基于结构化预测的联机手写文档分析

CASIA OpenIR > 多模态人工智能系统全国重点实验室 > 模式分析与学习

	基于结构化预测的联机手写文档分析
	叶君宇
	2020-12
页数	139
学位类型	博士
中文摘要	随着平板电脑、书写板、数码笔等电子输入设备的逐渐流行，用户能够在更广泛的输入界面上进行输入文本、绘制表格与图形等操作，同时电子输入设备能将用户的笔迹捕获并保存为联机文档。相对于以传统的纸与笔为输入媒介的脱机文档，联机文档保留了更多的输入信息，从而在处理上具有潜在的便利性。

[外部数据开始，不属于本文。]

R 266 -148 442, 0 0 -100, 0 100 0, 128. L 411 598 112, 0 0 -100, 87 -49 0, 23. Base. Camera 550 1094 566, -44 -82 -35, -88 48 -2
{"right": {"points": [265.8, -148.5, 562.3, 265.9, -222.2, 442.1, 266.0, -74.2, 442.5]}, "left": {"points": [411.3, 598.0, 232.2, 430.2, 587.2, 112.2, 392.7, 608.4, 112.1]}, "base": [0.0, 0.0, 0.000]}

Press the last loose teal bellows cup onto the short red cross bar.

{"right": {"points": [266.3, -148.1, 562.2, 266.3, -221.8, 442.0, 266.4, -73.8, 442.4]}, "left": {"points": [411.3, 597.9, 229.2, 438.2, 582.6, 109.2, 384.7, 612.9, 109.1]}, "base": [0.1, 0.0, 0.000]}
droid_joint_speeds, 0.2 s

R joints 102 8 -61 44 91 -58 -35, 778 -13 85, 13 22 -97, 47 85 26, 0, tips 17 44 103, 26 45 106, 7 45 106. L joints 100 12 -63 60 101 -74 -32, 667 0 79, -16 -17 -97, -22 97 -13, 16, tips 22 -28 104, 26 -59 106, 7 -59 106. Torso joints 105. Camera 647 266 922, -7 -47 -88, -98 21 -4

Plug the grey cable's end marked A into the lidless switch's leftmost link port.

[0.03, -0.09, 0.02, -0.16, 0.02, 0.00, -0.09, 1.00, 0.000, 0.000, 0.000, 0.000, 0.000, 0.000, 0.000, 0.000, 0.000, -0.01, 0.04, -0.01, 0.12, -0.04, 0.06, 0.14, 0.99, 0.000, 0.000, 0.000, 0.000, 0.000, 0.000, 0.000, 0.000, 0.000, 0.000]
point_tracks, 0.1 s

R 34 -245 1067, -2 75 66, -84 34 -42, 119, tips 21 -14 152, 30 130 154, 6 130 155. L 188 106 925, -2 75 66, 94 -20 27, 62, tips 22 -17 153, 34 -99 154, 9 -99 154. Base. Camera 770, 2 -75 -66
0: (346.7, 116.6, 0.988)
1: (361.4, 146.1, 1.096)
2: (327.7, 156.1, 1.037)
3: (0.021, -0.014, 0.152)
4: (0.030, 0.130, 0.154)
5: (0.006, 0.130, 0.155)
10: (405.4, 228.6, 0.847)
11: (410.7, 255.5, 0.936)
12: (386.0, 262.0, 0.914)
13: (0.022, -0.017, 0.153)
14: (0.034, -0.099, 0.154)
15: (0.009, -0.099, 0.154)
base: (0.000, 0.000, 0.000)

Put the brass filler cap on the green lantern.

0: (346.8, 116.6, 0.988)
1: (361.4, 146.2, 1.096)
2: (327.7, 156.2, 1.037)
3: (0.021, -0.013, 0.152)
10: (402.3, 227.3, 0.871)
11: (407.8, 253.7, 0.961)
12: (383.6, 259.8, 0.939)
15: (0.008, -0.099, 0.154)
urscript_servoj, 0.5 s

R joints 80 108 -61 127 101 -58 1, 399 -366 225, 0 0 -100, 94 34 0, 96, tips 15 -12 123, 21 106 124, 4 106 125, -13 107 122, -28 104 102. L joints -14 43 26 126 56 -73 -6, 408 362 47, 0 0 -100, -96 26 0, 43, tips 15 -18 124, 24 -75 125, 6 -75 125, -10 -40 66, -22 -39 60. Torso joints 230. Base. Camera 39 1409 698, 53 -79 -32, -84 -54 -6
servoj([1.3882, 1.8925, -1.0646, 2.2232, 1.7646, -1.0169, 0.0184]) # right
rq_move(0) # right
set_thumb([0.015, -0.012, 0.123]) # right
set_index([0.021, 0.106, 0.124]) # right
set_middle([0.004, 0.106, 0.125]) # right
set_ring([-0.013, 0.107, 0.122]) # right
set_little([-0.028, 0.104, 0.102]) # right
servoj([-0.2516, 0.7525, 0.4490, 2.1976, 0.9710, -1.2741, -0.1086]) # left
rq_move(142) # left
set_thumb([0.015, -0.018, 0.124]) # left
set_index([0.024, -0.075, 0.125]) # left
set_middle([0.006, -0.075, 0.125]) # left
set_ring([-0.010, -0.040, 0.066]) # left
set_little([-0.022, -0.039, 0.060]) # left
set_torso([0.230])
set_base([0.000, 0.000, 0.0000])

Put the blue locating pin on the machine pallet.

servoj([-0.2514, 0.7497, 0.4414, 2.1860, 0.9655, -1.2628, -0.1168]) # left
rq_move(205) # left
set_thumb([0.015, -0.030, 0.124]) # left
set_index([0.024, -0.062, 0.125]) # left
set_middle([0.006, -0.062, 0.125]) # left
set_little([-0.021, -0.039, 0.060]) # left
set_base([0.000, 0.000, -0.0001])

但是，联机文档中无约束书写的灵活性也给联机手写文档中的分析带来了挑战。一般来说，对于联机手写文档的分析，首先要将笔划分类为不同的对象，如文本内容和图形，然后再对不同的文档对象分别进行分析。对于同类的文档对象，可进一步分割为不同的实例，如将文本块分割为不同的文本行，或将流程图细分为不同的基本图形单元。本文对联机手写文档分析中的文本/非文本笔划分类、文档对象分类与文档实例分割三个主要问题进行研究，论文的主要工作包括以下方面：一、为了有效地利用笔划之间的时序关系信息以及神经网络的特征建模能力，本文提出了一种基于神经网络与条件随机场的组合模型 NN-CRF 对笔划进行文本/非文本分类。条件随机场中的势函数由神经网络关于笔划几何特征的非线性映射得到，整个模型的参数通过优化负对数似然损失进行联合学习。该方法在联机手写英文文档数据集上进行了实验，与之前的代表性方法相比，以更少的参数量与更快的速度达到了相当的性能。二、为了有效地刻画文档对象的上下文依赖关系，本文提出了一种基于边特征融合的图注意力网络 (EGAT) 模型对联机手写文档中的笔划进行文档对象分类。该方法首先将文档中的笔划根据它们之间的时空上下文关系构建关系图，然后基于 EGAT 模型对图中的节点进行特征学习。在 EGAT 模型的信息传递过程中，本文提出使用自注意力机制以及基于二元笔划特征的边注意力机制来控制节点间的信息传递，同时设计了边特征更新过程对边特征进行学习。该方法在联机手写英文文档、日文文档、流程图、自动机图、草图等数据集上进行了实验，与之前的代表性方法相比取得了更优的分类性能。三、为了应对联机手写文档中对象之间的复杂几何关系以及文本行书写方向任意、相互之间不必平行、距离可以任意靠近等难点，本文提出了一种基于边池化机制的图注意力网络 (EPAT) 与距离度量学习结合的框架对联机手写文档中的文档对象进行实例分割。该方法将文档中的实例分割问题建模为图上的节点分类与聚类问题，并通过在笔划时空上下文关系图上进行信息传递得到分布式的节点特征与边特征对笔划进行分类与聚合。在信息传递过程中，本文提出了边池化机制来加强相邻边特征之间的交互，从而使得模型能有效地处理文档对象或文本行之间的复杂几何关系。同时，本文提出使用多任务监督框架对笔划分类和聚类任务进行联合学习，从而可以在统一的框架下对联机文档进行多层次的分析。该方法在联机手写英文文档、日文文档、流程图数据集上进行了文档实例分割的实验，在多个评价指标上相比之前的代表性方法取得了更优的性能。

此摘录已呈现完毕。